CHALONS-EN-CHAMPAGNE, France (Reuters) – Roman Catholics in a town in eastern France were able to attend mass in their cars on Sunday, in the country’s first drive-in religious service since the start of a lockdown eight weeks ago aimed at halting the spread of the coronavirus.
The mass, held in the town of Chalons-en-Champagne, began with priests in white robes and wearing black face masks holding a procession through the parking lot, as a hymn was played and cars honked their horns.
The local bishop, Francois Touvet, stood on a podium in front of the cars as he led the service. Priests later gave out communion wafers to the faithful as they sat in their cars.
The virus outbreak and government restrictions on all public gatherings, intended to curb the spread of the virus, have forced many people in France and around the world to come up with innovative solutions to continue their activities.

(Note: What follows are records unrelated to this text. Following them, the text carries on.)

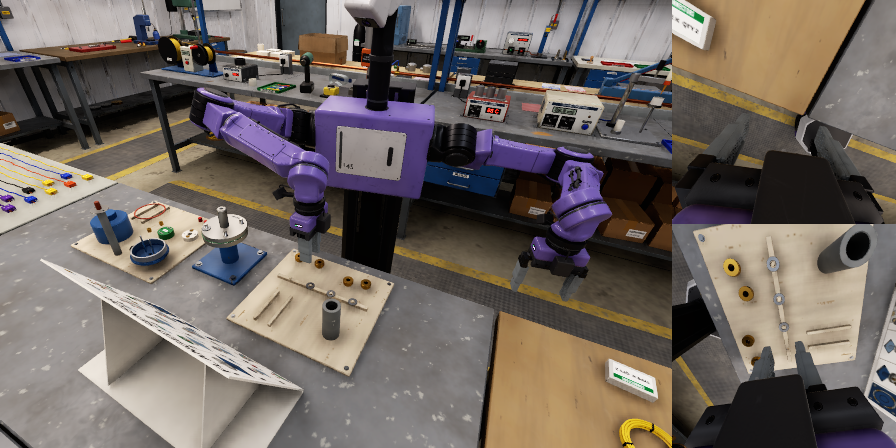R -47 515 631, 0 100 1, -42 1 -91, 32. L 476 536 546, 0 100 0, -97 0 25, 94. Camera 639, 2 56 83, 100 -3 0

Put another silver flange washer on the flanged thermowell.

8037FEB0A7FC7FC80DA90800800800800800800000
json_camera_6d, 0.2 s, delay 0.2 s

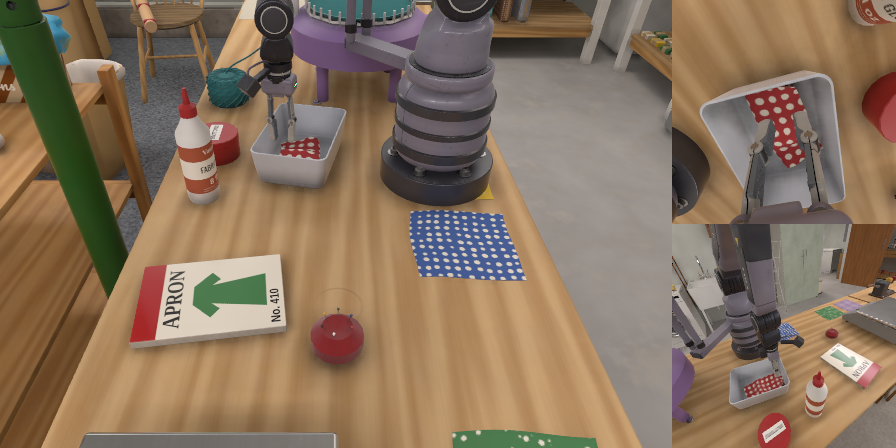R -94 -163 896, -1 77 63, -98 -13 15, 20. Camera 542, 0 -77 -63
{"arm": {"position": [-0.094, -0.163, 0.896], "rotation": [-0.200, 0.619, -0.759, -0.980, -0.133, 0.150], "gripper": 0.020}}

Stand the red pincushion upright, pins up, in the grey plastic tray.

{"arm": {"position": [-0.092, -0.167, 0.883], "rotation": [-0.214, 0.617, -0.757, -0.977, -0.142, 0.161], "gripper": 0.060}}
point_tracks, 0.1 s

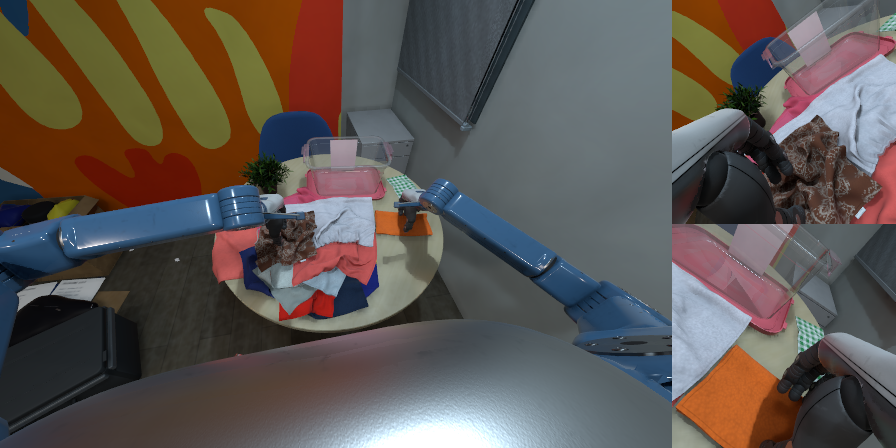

France began cautiously to emerge from its lockdown on May 11, but indoor religious services remain banned until the end of the month as the government seeks to contain the risks of a second wave of infections.
“It (the lockdown) was really a deprivation for Catholics, as it was for other religions, not being able to gather in our places of worship… We very quickly came up with the idea of this formula of a drive-in mass,” Bishop Touvet said.
MASKS AND SANITISER
“People are in their cars, they come from the same apartment or the same house, they have alcohol gels and masks. The cars are one metre apart from each other, we give communion, and then we wash our hands,” Touvet added.
Worshippers are prohibited from leaving their vehicle, car-pooling is banned and a maximum number of four people from the same household are allowed per vehicle.
France has so far reported 142,291 confirmed cases of the new coronavirus and 27,625 deaths, among the world’s highest fatality rates.
One worshipper, Michelle, was delighted to be able to attend mass again.
“There’s mass on television but it’s not the same as being with the community at a Sunday service,” she said.
Similar drive-in masses have taken place in other countries including Poland, where a priest has started taking confessions from the faithful in the parking lot of his church in Warsaw.
In Greece, by contrast, after the easing of a ban on public gatherings, thousands of people returned to church on Sunday after weeks of having to stay away.